Like all the nightmares about him, it’s not about the bad things he did - never hit me, but hella emotionally manipulative, wanted to make me into someone else, deliberately attempted to destroy my belief that people are basically good in the name of making me “less naive”. (I was 17)
No, in the nightmares we’re back together or we’ve just run into each other and everything is like it was in the good times - laughing together, cuddling, finishing each other’s sentences, flirting (or more)…and I wake from them and that’s where the terror/anger/depression kicks in, and I feel like I need a shower, and I hate myself for being so weak that some part of me wants to go back to him.
It’s been a long time since I had that sort of nightmare. The last time I spoke to him was in the early '90s. I thought they were gone, but apparently every 5 years or so my subconscious decides to remind me of that time.
This morning I’m fuzzy headed, passive, out of it. I need to focus and get work done, but so far no luck.
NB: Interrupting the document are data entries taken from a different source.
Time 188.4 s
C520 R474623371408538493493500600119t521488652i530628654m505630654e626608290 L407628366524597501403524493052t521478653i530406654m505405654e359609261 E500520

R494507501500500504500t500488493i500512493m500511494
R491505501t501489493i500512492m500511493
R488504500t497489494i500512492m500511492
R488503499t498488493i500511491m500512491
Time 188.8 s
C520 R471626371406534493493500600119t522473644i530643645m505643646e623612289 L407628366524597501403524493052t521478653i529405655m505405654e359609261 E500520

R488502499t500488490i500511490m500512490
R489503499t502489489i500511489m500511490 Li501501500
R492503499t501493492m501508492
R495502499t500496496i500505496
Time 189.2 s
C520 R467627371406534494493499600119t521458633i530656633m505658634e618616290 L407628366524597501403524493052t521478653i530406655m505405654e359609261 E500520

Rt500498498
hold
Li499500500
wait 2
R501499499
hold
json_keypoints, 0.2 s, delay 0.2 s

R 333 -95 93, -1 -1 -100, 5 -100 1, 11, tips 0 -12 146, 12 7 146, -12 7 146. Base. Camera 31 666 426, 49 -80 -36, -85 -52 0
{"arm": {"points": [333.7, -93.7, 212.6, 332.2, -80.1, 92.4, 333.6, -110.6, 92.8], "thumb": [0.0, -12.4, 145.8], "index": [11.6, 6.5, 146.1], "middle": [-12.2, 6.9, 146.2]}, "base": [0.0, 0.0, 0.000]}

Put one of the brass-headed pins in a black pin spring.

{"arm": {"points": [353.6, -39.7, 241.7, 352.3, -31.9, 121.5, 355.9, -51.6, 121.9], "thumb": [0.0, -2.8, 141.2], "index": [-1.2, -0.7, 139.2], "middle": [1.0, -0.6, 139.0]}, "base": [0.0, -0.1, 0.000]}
My mother, who’s way into dreams, says that all the people who show up in your dreams represent some part of you. By her interpretation, the dream wouldn’t mean that part of you wants to go back to him; it would mean that you want to recapture some part of yourself that corresponds to whatever you associate with the good part of that relationship. Like, if he was good at being silly or at making you be silly, maybe you feel like you’ve lost touch with the silly side of yourself and want to reconnect with it. Take that for whatever it’s worth.
Agreed. My ex pops up in my dreams from time to time, sometimes in a way where things are very normal between us (usually right up until I am about to wake up). The fact is, no matter what I think of her now, there were times when we had a good relationship, and I don’t think much of the fact that my brain cycles through some of that occasionally. It’s certainly not something my conscious mind longs for.
Had a number of dreams about suddenly being back together as a couple with my violently insane ex-wife. Most of the time reality would suddenly dawn on me in the dream and I’d wake up upset.
All I could think was that I was dreaming of missing the good stuff we had, then the bad stuff made me realize that I could never get that back. Not with her.